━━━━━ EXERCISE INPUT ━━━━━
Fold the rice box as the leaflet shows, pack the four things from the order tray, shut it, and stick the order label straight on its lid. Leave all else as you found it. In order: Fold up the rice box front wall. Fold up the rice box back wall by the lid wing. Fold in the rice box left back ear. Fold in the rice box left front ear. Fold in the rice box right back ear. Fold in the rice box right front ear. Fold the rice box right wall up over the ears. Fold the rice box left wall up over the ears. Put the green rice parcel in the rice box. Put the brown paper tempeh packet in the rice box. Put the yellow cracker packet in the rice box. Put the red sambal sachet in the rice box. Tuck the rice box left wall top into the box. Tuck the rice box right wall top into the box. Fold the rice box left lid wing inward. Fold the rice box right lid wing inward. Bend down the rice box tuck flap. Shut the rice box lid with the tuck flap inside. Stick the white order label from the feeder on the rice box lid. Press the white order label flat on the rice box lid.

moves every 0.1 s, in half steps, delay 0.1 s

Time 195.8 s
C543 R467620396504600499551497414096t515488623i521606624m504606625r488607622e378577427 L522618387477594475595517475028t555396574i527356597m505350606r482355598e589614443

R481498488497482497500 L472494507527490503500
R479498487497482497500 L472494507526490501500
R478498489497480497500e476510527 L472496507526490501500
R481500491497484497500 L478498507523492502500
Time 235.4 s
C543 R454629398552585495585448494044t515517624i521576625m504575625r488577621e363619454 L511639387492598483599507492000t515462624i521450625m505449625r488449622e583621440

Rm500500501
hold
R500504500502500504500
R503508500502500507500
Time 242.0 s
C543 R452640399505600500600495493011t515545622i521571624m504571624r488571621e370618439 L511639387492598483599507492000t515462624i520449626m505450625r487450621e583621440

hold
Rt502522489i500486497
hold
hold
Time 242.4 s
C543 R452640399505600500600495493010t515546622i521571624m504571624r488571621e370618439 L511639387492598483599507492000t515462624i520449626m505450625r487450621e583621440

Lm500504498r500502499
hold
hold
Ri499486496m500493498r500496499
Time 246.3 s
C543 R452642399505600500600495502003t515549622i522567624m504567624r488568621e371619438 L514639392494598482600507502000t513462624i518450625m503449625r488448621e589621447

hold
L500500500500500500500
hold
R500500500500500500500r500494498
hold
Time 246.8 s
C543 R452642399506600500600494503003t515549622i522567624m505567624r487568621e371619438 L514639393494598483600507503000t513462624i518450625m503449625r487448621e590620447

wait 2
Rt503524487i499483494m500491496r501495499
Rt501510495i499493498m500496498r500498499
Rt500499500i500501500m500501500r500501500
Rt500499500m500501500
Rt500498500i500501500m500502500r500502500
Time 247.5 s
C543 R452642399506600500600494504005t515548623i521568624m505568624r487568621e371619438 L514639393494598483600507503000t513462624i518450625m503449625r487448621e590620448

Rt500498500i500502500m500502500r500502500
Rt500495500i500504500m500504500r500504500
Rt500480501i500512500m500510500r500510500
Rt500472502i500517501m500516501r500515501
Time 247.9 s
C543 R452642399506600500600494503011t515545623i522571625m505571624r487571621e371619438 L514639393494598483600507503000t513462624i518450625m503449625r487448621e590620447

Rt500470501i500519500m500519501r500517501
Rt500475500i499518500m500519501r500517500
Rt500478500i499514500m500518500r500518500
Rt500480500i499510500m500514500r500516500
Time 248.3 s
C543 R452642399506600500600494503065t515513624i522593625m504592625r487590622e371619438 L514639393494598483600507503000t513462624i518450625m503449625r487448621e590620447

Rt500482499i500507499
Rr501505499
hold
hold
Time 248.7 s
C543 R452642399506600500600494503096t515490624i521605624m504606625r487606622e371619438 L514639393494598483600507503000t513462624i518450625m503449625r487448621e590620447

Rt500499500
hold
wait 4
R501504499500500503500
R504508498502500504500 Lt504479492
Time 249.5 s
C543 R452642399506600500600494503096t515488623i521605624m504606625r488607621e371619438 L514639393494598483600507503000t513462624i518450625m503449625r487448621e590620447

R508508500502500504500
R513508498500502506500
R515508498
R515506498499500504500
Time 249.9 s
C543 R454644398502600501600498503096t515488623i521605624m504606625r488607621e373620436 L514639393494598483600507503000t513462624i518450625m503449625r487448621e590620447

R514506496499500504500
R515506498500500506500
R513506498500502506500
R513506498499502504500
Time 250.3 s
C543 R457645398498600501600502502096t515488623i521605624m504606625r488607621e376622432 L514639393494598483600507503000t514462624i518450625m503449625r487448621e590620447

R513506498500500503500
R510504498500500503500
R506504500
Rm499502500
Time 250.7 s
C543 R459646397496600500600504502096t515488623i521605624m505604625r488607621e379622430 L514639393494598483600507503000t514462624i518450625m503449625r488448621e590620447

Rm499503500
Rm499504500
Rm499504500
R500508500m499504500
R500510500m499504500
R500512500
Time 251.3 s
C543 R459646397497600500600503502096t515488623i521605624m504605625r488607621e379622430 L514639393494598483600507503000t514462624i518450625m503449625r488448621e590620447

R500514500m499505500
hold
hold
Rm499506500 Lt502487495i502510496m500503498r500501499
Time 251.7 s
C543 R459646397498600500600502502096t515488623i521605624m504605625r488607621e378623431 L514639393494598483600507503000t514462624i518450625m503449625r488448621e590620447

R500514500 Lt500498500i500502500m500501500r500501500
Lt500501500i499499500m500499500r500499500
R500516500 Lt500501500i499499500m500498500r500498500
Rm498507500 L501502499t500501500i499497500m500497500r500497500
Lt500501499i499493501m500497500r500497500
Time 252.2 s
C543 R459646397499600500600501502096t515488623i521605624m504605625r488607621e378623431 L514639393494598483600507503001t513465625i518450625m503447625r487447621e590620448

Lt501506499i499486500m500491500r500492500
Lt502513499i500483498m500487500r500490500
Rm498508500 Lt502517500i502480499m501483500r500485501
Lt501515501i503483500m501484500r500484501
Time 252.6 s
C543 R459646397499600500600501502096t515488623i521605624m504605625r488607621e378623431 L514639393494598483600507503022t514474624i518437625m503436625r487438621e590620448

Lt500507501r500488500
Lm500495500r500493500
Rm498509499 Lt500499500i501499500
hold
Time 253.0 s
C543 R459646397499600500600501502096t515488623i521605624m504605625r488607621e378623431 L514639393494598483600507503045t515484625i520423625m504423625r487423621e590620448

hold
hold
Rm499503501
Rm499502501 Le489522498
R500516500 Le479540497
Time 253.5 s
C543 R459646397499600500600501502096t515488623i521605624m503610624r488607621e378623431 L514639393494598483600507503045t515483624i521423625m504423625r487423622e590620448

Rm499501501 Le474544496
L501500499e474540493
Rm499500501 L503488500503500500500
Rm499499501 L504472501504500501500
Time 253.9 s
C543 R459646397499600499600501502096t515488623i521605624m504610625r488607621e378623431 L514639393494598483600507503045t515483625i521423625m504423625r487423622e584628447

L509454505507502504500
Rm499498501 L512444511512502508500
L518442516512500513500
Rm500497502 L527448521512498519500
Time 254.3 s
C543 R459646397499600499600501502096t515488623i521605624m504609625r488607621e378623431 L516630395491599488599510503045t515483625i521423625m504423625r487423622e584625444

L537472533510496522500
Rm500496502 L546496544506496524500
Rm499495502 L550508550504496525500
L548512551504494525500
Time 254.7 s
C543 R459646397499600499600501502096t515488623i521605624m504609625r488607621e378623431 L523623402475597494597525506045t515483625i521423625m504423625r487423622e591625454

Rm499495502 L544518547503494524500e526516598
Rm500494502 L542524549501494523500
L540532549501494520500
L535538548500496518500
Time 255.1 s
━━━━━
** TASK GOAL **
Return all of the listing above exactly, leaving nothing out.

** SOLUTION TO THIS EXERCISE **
Fold the rice box as the leaflet shows, pack the four things from the order tray, shut it, and stick the order label straight on its lid. Leave all else as you found it. In order: Fold up the rice box front wall. Fold up the rice box back wall by the lid wing. Fold in the rice box left back ear. Fold in the rice box left front ear. Fold in the rice box right back ear. Fold in the rice box right front ear. Fold the rice box right wall up over the ears. Fold the rice box left wall up over the ears. Put the green rice parcel in the rice box. Put the brown paper tempeh packet in the rice box. Put the yellow cracker packet in the rice box. Put the red sambal sachet in the rice box. Tuck the rice box left wall top into the box. Tuck the rice box right wall top into the box. Fold the rice box left lid wing inward. Fold the rice box right lid wing inward. Bend down the rice box tuck flap. Shut the rice box lid with the tuck flap inside. Stick the white order label from the feeder on the rice box lid. Press the white order label flat on the rice box lid.

moves every 0.1 s, in half steps, delay 0.1 s

Time 195.8 s
C543 R467620396504600499551497414096t515488623i521606624m504606625r488607622e378577427 L522618387477594475595517475028t555396574i527356597m505350606r482355598e589614443

R481498488497482497500 L472494507527490503500
R479498487497482497500 L472494507526490501500
R478498489497480497500e476510527 L472496507526490501500
R481500491497484497500 L478498507523492502500
Time 235.4 s
C543 R454629398552585495585448494044t515517624i521576625m504575625r488577621e363619454 L511639387492598483599507492000t515462624i521450625m505449625r488449622e583621440

Rm500500501
hold
R500504500502500504500
R503508500502500507500
Time 242.0 s
C543 R452640399505600500600495493011t515545622i521571624m504571624r488571621e370618439 L511639387492598483599507492000t515462624i520449626m505450625r487450621e583621440

hold
Rt502522489i500486497
hold
hold
Time 242.4 s
C543 R452640399505600500600495493010t515546622i521571624m504571624r488571621e370618439 L511639387492598483599507492000t515462624i520449626m505450625r487450621e583621440

Lm500504498r500502499
hold
hold
Ri499486496m500493498r500496499
Time 246.3 s
C543 R452642399505600500600495502003t515549622i522567624m504567624r488568621e371619438 L514639392494598482600507502000t513462624i518450625m503449625r488448621e589621447

hold
L500500500500500500500
hold
R500500500500500500500r500494498
hold
Time 246.8 s
C543 R452642399506600500600494503003t515549622i522567624m505567624r487568621e371619438 L514639393494598483600507503000t513462624i518450625m503449625r487448621e590620447

wait 2
Rt503524487i499483494m500491496r501495499
Rt501510495i499493498m500496498r500498499
Rt500499500i500501500m500501500r500501500
Rt500499500m500501500
Rt500498500i500501500m500502500r500502500
Time 247.5 s
C543 R452642399506600500600494504005t515548623i521568624m505568624r487568621e371619438 L514639393494598483600507503000t513462624i518450625m503449625r487448621e590620448

Rt500498500i500502500m500502500r500502500
Rt500495500i500504500m500504500r500504500
Rt500480501i500512500m500510500r500510500
Rt500472502i500517501m500516501r500515501
Time 247.9 s
C543 R452642399506600500600494503011t515545623i522571625m505571624r487571621e371619438 L514639393494598483600507503000t513462624i518450625m503449625r487448621e590620447

Rt500470501i500519500m500519501r500517501
Rt500475500i499518500m500519501r500517500
Rt500478500i499514500m500518500r500518500
Rt500480500i499510500m500514500r500516500
Time 248.3 s
C543 R452642399506600500600494503065t515513624i522593625m504592625r487590622e371619438 L514639393494598483600507503000t513462624i518450625m503449625r487448621e590620447

Rt500482499i500507499
Rr501505499
hold
hold
Time 248.7 s
C543 R452642399506600500600494503096t515490624i521605624m504606625r487606622e371619438 L514639393494598483600507503000t513462624i518450625m503449625r487448621e590620447

Rt500499500
hold
wait 4
R501504499500500503500
R504508498502500504500 Lt504479492
Time 249.5 s
C543 R452642399506600500600494503096t515488623i521605624m504606625r488607621e371619438 L514639393494598483600507503000t513462624i518450625m503449625r487448621e590620447

R508508500502500504500
R513508498500502506500
R515508498
R515506498499500504500
Time 249.9 s
C543 R454644398502600501600498503096t515488623i521605624m504606625r488607621e373620436 L514639393494598483600507503000t513462624i518450625m503449625r487448621e590620447

R514506496499500504500
R515506498500500506500
R513506498500502506500
R513506498499502504500
Time 250.3 s
C543 R457645398498600501600502502096t515488623i521605624m504606625r488607621e376622432 L514639393494598483600507503000t514462624i518450625m503449625r487448621e590620447

R513506498500500503500
R510504498500500503500
R506504500
Rm499502500
Time 250.7 s
C543 R459646397496600500600504502096t515488623i521605624m505604625r488607621e379622430 L514639393494598483600507503000t514462624i518450625m503449625r488448621e590620447

Rm499503500
Rm499504500
Rm499504500
R500508500m499504500
R500510500m499504500
R500512500
Time 251.3 s
C543 R459646397497600500600503502096t515488623i521605624m504605625r488607621e379622430 L514639393494598483600507503000t514462624i518450625m503449625r488448621e590620447

R500514500m499505500
hold
hold
Rm499506500 Lt502487495i502510496m500503498r500501499
Time 251.7 s
C543 R459646397498600500600502502096t515488623i521605624m504605625r488607621e378623431 L514639393494598483600507503000t514462624i518450625m503449625r488448621e590620447

R500514500 Lt500498500i500502500m500501500r500501500
Lt500501500i499499500m500499500r500499500
R500516500 Lt500501500i499499500m500498500r500498500
Rm498507500 L501502499t500501500i499497500m500497500r500497500
Lt500501499i499493501m500497500r500497500
Time 252.2 s
C543 R459646397499600500600501502096t515488623i521605624m504605625r488607621e378623431 L514639393494598483600507503001t513465625i518450625m503447625r487447621e590620448

Lt501506499i499486500m500491500r500492500
Lt502513499i500483498m500487500r500490500
Rm498508500 Lt502517500i502480499m501483500r500485501
Lt501515501i503483500m501484500r500484501
Time 252.6 s
C543 R459646397499600500600501502096t515488623i521605624m504605625r488607621e378623431 L514639393494598483600507503022t514474624i518437625m503436625r487438621e590620448

Lt500507501r500488500
Lm500495500r500493500
Rm498509499 Lt500499500i501499500
hold
Time 253.0 s
C543 R459646397499600500600501502096t515488623i521605624m504605625r488607621e378623431 L514639393494598483600507503045t515484625i520423625m504423625r487423621e590620448

hold
hold
Rm499503501
Rm499502501 Le489522498
R500516500 Le479540497
Time 253.5 s
C543 R459646397499600500600501502096t515488623i521605624m503610624r488607621e378623431 L514639393494598483600507503045t515483624i521423625m504423625r487423622e590620448

Rm499501501 Le474544496
L501500499e474540493
Rm499500501 L503488500503500500500
Rm499499501 L504472501504500501500
Time 253.9 s
C543 R459646397499600499600501502096t515488623i521605624m504610625r488607621e378623431 L514639393494598483600507503045t515483625i521423625m504423625r487423622e584628447

L509454505507502504500
Rm499498501 L512444511512502508500
L518442516512500513500
Rm500497502 L527448521512498519500
Time 254.3 s
C543 R459646397499600499600501502096t515488623i521605624m504609625r488607621e378623431 L516630395491599488599510503045t515483625i521423625m504423625r487423622e584625444

L537472533510496522500
Rm500496502 L546496544506496524500
Rm499495502 L550508550504496525500
L548512551504494525500
Time 254.7 s
C543 R459646397499600499600501502096t515488623i521605624m504609625r488607621e378623431 L523623402475597494597525506045t515483625i521423625m504423625r487423622e591625454

Rm499495502 L544518547503494524500e526516598
Rm500494502 L542524549501494523500
L540532549501494520500
L535538548500496518500
Time 255.1 s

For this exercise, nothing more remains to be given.